He counted the seconds in his head, gauging how long it would take someone running to round the corner and see him against finding a likely hiding place. He needed to disappear, and quick like.
Steel toe boots hit the concrete hard as he swept green eyes over the shop fronts, cataloguing and rejecting possible places. He needed something that looked unlikely… or might have a back exit. Too late now to think over much about it though, because they were going to see him at any moment and at that point, it would be his speed against theirs. A cracked open door beckoned and Matthew darted to it, turning sideways to slide through the opening. Forcing his feet to a much slower and more casual-seeming pace, the teen ran his hands through his hair and tried to calm his rapid breathing, casting about the interior to figure out what sort of place he’d just chosen for refuge.
Pawn shop? This hadn’t been here that long… he’d have noticed it, and the boxes confirmed it. Damn… if they were still unpacking, they were probably not open for customers, but hell if he was going back outside… Act like a curious passerby and maybe they wouldn’t toss him out on his a** rather than entertain his browsing about for a while. Turning his back to the windows in the front, Matthew gathered his bright hair over a shoulder and sidled down the side, his eyes training on what was put up without really seeing it. His ears strained for running footsteps, hands shoved deep into his pockets, as he made his way towards the back and less ease of seeing him from outside.
The sound of a hasty entrance was impossible to miss.
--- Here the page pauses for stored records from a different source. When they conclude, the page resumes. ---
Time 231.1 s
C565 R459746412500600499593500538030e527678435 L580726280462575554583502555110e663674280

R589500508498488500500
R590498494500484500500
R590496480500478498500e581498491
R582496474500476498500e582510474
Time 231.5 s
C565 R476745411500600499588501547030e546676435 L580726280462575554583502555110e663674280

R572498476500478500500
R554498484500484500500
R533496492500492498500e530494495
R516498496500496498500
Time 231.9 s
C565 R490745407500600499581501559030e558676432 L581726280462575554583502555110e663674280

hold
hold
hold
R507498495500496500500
Isaiah raised his attention from a box packed full of clocks to see a young man, possibly legal but probably not, skidding to a casual walk inside his store. The heavy breathing and entrance to his store in particular spelled out some kind of escape, given that all signs posted outside the door and all context clues offered to the general public indicated that the store was not yet open. And were those not enough to flag the boy’s entrance, the hustling of police officers past the glass storefront offered the remainder of the story. Isaiah grinned to himself; this provided opportunity to advance at least one of his businesses.
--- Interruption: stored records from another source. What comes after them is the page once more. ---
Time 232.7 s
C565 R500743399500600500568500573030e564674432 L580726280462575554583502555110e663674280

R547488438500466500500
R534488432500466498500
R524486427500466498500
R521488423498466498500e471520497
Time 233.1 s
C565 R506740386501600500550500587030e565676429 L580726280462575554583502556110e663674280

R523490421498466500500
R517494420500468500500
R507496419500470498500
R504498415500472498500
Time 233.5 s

He rose from his crouch and dusted himself off out of habit. He was dressed somewhere between industrial and gothic, with an industrial leather and mesh boat neck shirt beneath a blazer-style pinstripe jacket complete with skull buttons. It offered some business flair to the rest of his ensemble, being zippered and laced boots tucked up beneath boot-cut black pants that sported a host of eyelets and straps around the thighs. But Isaiah had no intention of opening that day, so there was no need to adopt the usual business style expected of respectable business owners.
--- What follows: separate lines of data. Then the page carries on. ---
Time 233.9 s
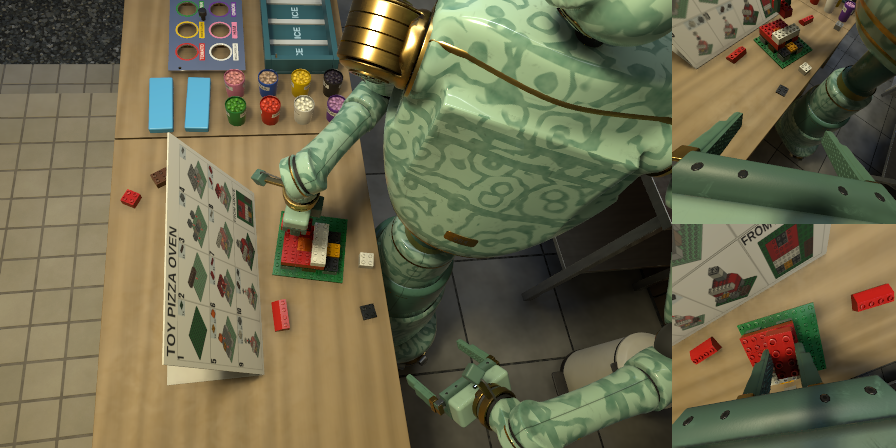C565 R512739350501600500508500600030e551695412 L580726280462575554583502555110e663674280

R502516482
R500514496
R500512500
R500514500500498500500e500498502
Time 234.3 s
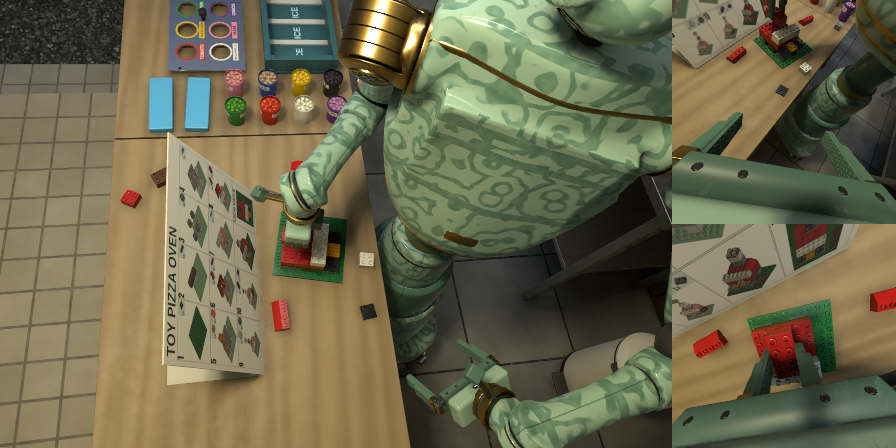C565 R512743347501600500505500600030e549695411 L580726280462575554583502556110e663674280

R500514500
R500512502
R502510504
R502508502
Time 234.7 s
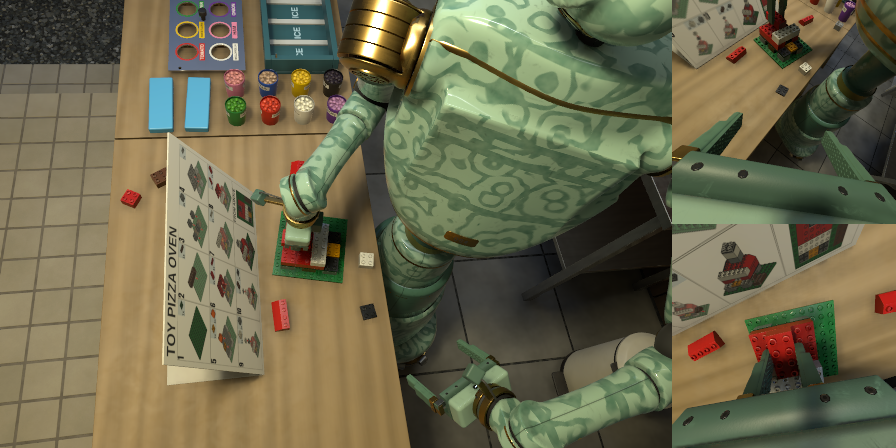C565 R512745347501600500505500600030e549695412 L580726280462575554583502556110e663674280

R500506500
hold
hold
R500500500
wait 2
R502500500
Respectable? What a fun word.
“Whatever it was, I hope it was exciting. Unless, of course, the exciting part was the chase.” Isaiah seized the opportunity to postpone unpacking and went to retrieve his coffee. Rounding the taller shelves, he sighted the lone ‘customer’ nearing the instrument wall, where his collection of guitars, violins, trumpets, and other popular band instruments claimed their home. Don’t move, little one. You blend in perfectly right where you’re standing.
The owner continued his approach from behind at a leisurely pace, careful to avoid exacerbating already wired nerves. “As you can probably tell, I’m not open for business yet. Depending on what you did, the police might be by with a few questions about any suspicious-looking young men who were in the area. I don’t suppose there’s much harm in telling them that I haven’t seen a soul since I started unpacking.” Finally he drew to a stop beside the boy, mug still in hands, and gaze settled on some of the Fenders displayed proudly. A moment’s silence followed.
Finally he looked toward the boy, taking in the multicolored hair and punkish-eighties attire, but he ventured eye contact soon afterward. “Coffee?”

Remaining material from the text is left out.